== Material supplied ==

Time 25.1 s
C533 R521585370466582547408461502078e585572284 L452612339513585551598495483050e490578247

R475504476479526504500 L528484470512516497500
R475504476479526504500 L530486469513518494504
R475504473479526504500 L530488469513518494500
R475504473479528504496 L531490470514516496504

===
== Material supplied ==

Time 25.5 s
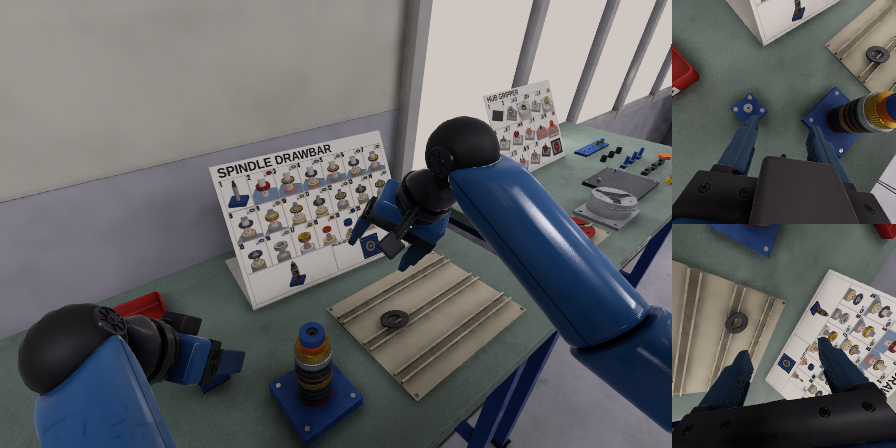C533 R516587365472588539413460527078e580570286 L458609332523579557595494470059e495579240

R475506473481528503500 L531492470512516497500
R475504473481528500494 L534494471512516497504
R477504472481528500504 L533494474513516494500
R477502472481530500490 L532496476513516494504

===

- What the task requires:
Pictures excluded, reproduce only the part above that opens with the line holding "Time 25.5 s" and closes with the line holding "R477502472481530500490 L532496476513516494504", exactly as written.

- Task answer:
Time 25.5 s
C533 R516587365472588539413460527078e580570286 L458609332523579557595494470059e495579240

R475506473481528503500 L531492470512516497500
R475504473481528500494 L534494471512516497504
R477504472481528500504 L533494474513516494500
R477502472481530500490 L532496476513516494504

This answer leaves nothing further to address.